Until this year. I submitted an essay in January, called "Objects of My Attention". Finally, here was an essay where the pieces seemed settled, the parts seemed authentically named, and I felt done as a writer. I'd love to see what a professional editor's eye and hand would add, but I felt content. I admit that my hopes crept very high when I learned I'd reached the finalist group. Then on March 11th, I awoke to find an astonishing email from Writers at Work: this year, I won!

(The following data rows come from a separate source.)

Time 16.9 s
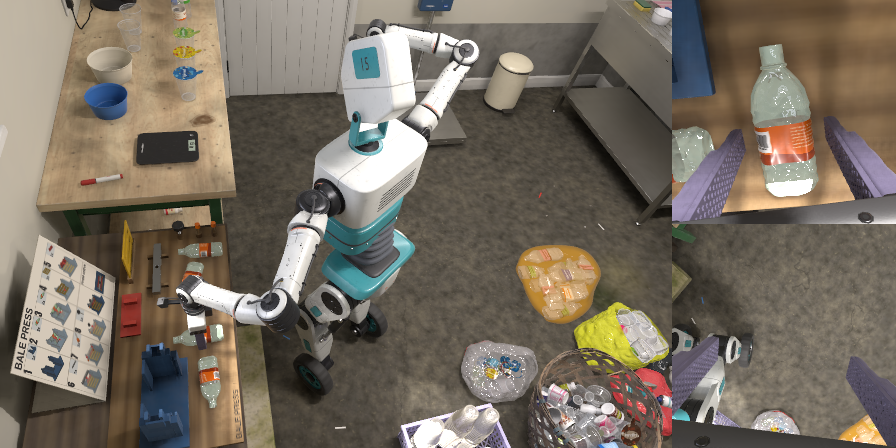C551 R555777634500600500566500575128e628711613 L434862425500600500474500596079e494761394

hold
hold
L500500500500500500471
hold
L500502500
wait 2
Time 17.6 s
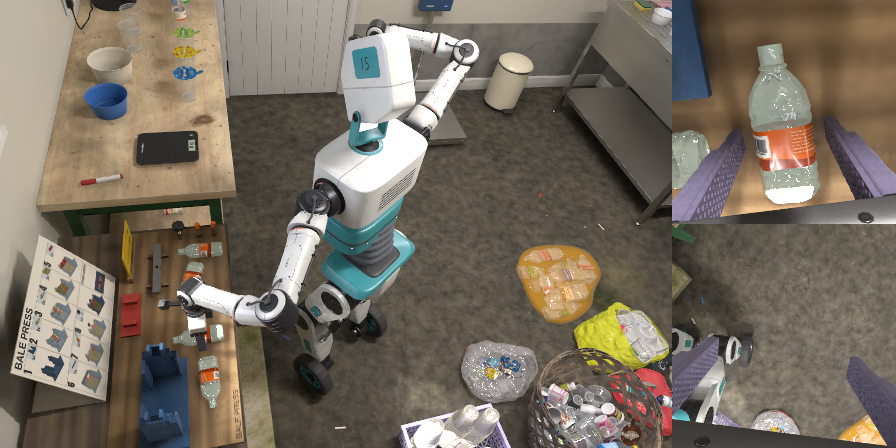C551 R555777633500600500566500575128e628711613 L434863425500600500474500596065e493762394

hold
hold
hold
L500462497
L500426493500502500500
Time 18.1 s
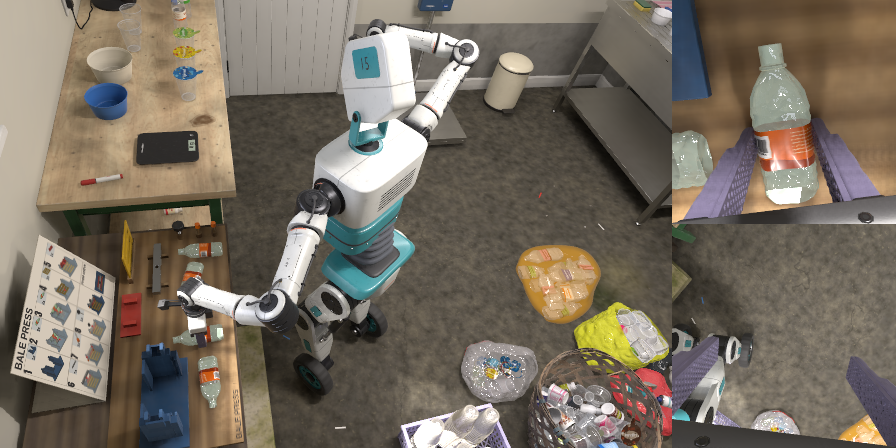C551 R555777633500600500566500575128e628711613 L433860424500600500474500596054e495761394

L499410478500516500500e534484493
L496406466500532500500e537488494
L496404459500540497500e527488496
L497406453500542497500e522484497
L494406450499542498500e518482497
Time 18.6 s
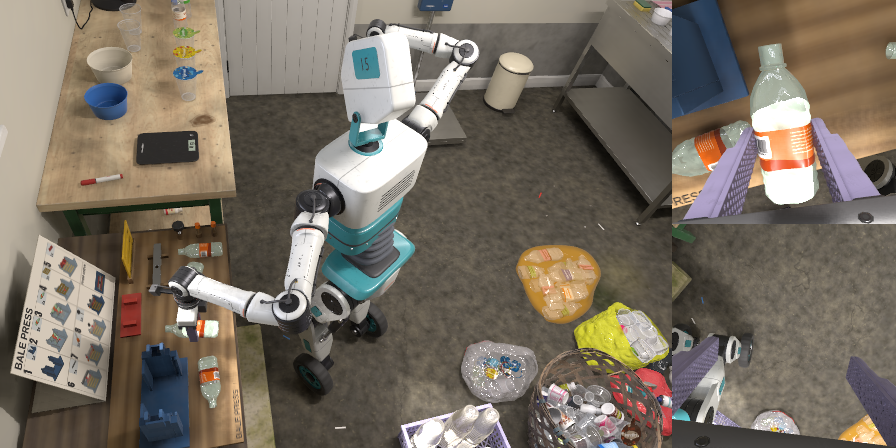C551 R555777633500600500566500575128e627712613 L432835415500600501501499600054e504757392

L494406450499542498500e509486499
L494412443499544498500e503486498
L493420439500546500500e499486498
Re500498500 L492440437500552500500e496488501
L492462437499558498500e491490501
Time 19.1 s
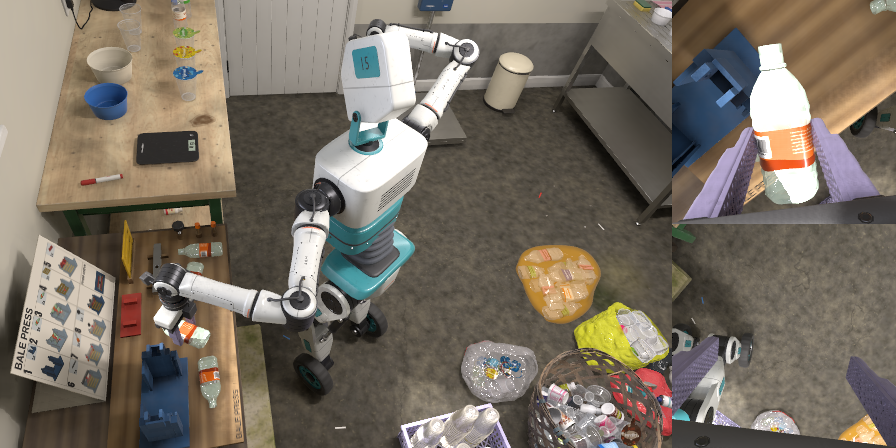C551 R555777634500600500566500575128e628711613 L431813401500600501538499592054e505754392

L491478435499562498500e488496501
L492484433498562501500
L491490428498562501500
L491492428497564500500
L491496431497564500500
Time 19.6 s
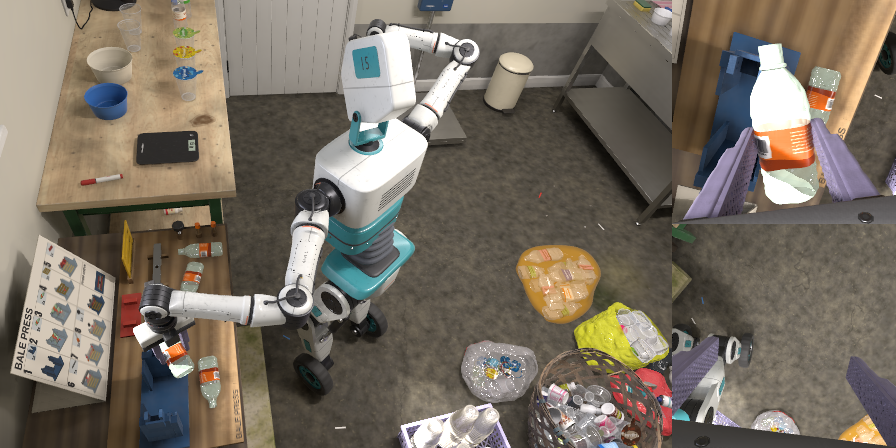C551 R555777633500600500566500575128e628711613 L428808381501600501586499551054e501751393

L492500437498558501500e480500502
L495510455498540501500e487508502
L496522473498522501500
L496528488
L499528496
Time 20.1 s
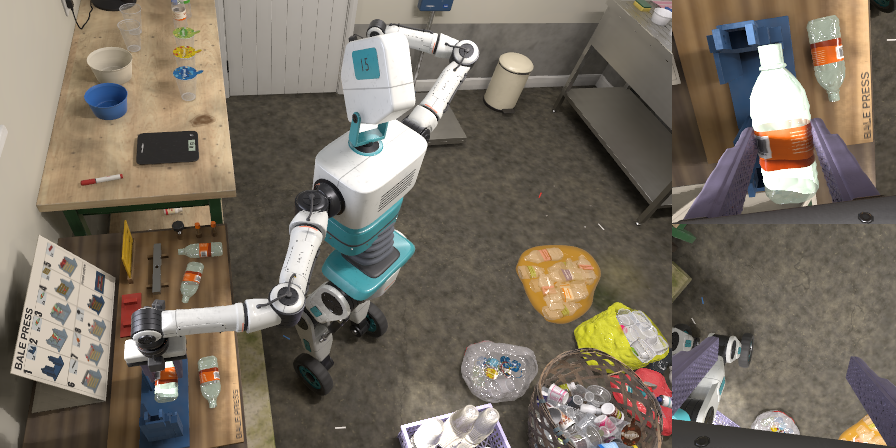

Perhaps the lapse of a full month before I have written here about the competition win gives an idea of how moved and stunned I am. This year's nonfiction judge is
Robin Hemley, whom I greatly look forward to meeting at the conference in June. His
remarks about my essay mean a great deal to me. I have begun to study Robin Hemley's work, and I will be back with a report.
Today, I feel happy about this recognition of my writing. I am arranging some readings here in Germany, in Oberlin, and in Salt Lake City. There will also be a reading at the
2014 Writers at Work conference. The material is difficult to read for an audience, and I need as much routine as I can get. I'll post dates and times here on the blog. Perhaps you can attend! The essay will be published later in the year by
Quarterly West.
Meanwhile, I can't enter the Writers at Work nonfiction competition ever again. It has provided a sturdy motor for my progress, but now it's time to strike forth in new directions!
*A "generative workshop" means you write new work together and you don't have to bring diddly with you, as far as words on the page, and some years that's a huge relief.